Many California employees, and especially workers of the State and local government agencies experience a very stressful work environment as a result of bad relationships with their co-workers and supervisors, that can range from the typical gossip and office politics to threats by one employee do have the other fired, or even threats of violence. Often, these kinds of conflicts result in great deal of stress, leading one or more employee to take stress leave, be placed on temporary disability due to stress or even be taken to an emergency room for immediate medical attention.

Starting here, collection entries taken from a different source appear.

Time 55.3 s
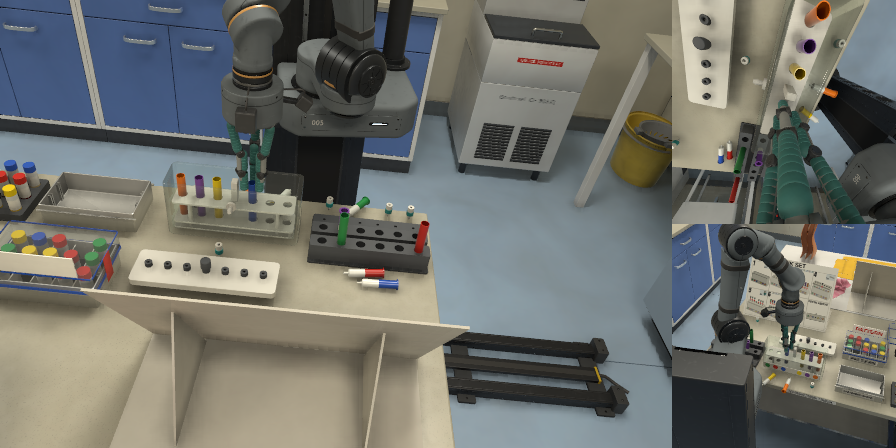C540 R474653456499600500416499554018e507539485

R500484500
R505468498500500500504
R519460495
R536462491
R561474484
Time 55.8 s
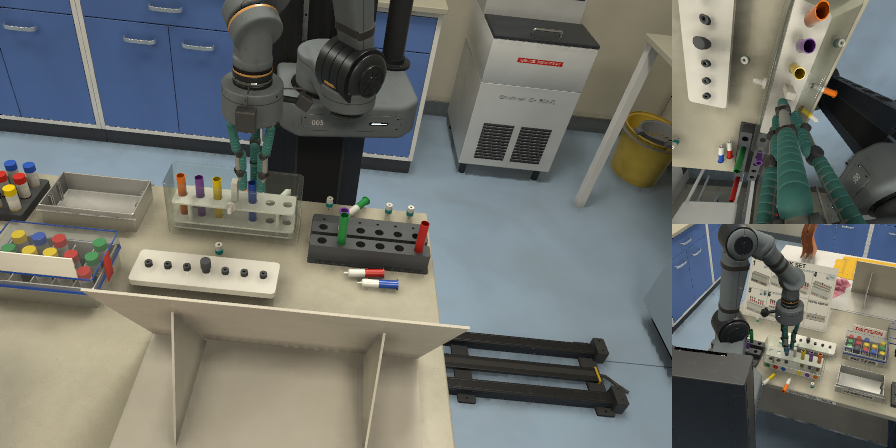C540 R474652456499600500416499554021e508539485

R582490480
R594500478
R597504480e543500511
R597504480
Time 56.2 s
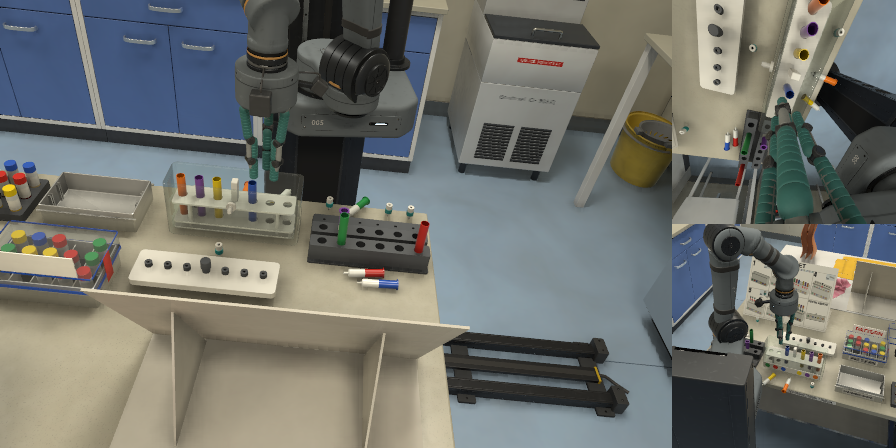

However, most of the above very common and serious issues at workplace, although wrong and unfair, are not illegal. The courts are understandably reluctant to intervene every time one worker calls the other a “bitch” or slams the door or throws documents in one’s face. There is a general consensus in the judicial community that it’s not the court’s job to resolve every dispute at workplace that is based on personal animosity or alike emotions, unless such disputes escalate to something more – other imminent threats of violence of discriminatory conduct (where an employee is clearly mistreated as a result of being a member of protected class, such as race, age, religion, ethnic origin, disability, etc.)
To recover for intentional infliction of emotional distress, the employer’s action must be shown to be “so extreme and outrageous as to go beyond all bounds of decency, and to be regarded as atrocious, and utterly intolerable in a civilized community” as California Supreme Court noted in Alcorn v. Anbro Eng. Inc. By definition, to be actionable the employer’s conduct must be more than just mere rudeness, insults or otherwise creating a stressful environment at workplace that’s typical to many other places of work.